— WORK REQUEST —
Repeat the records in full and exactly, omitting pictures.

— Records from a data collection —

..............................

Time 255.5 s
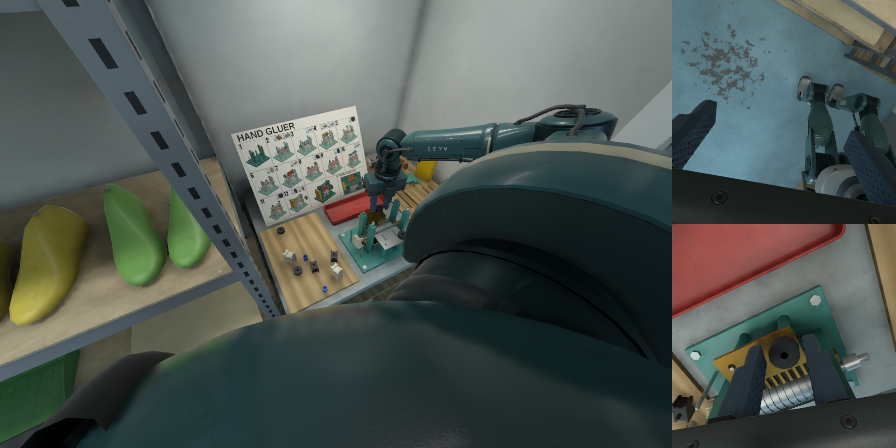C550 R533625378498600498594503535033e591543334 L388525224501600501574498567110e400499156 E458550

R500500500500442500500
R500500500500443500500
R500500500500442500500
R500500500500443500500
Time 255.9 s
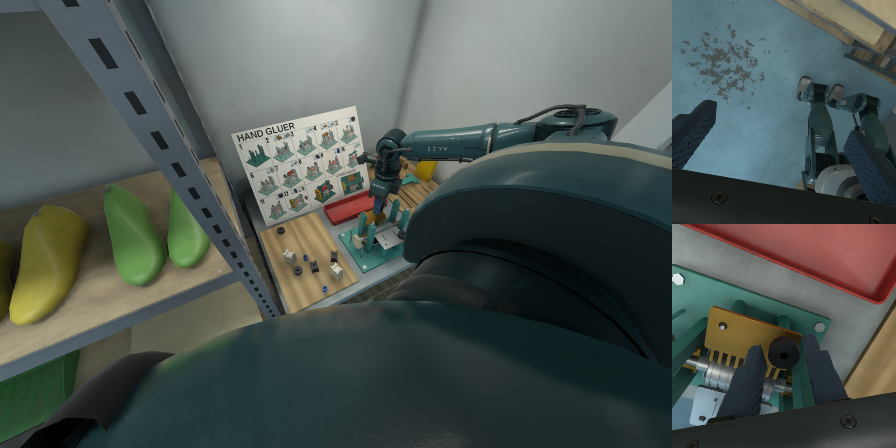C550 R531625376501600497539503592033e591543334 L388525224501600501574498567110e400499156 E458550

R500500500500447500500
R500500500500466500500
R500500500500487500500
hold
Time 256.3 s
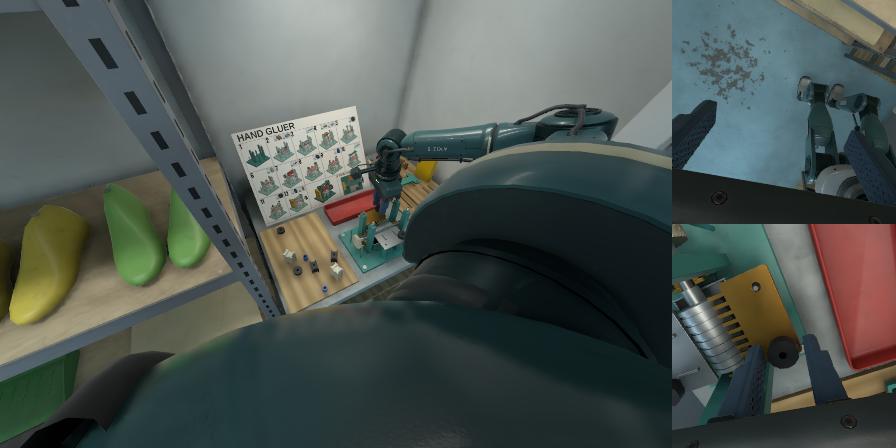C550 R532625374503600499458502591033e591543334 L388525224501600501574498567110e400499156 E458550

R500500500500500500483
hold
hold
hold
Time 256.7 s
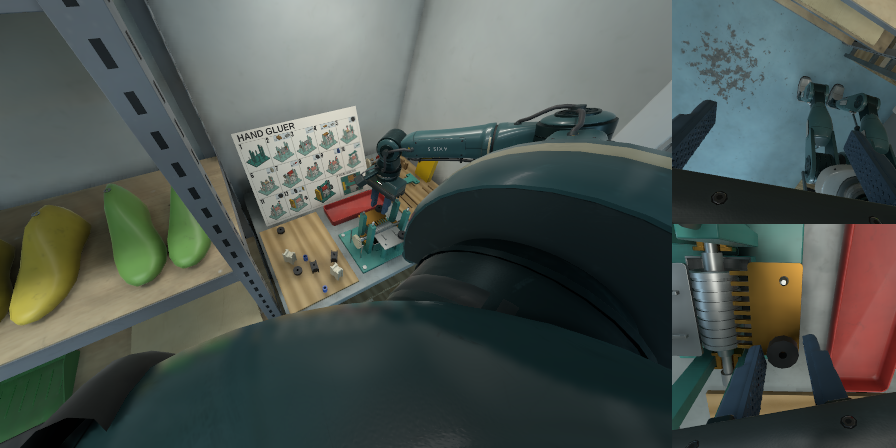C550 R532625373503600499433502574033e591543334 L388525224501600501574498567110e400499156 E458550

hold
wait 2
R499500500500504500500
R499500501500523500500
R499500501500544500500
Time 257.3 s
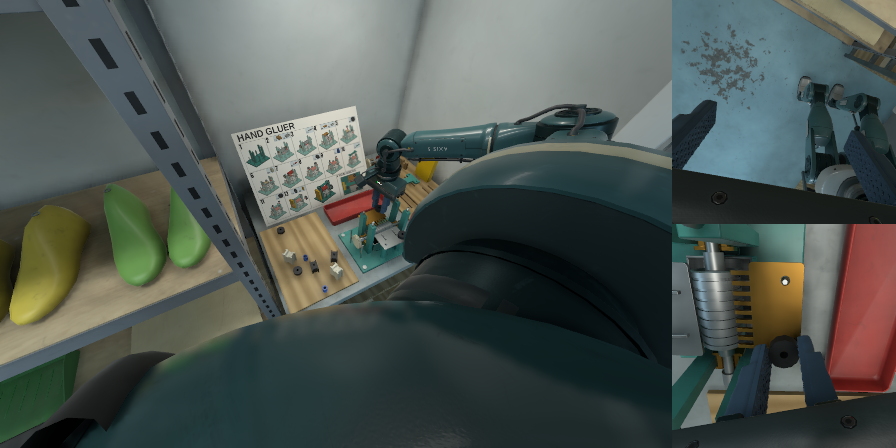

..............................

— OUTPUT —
Time 255.5 s
C550 R533625378498600498594503535033e591543334 L388525224501600501574498567110e400499156 E458550

R500500500500442500500
R500500500500443500500
R500500500500442500500
R500500500500443500500
Time 255.9 s
C550 R531625376501600497539503592033e591543334 L388525224501600501574498567110e400499156 E458550

R500500500500447500500
R500500500500466500500
R500500500500487500500
hold
Time 256.3 s
C550 R532625374503600499458502591033e591543334 L388525224501600501574498567110e400499156 E458550

R500500500500500500483
hold
hold
hold
Time 256.7 s
C550 R532625373503600499433502574033e591543334 L388525224501600501574498567110e400499156 E458550

hold
wait 2
R499500500500504500500
R499500501500523500500
R499500501500544500500
Time 257.3 s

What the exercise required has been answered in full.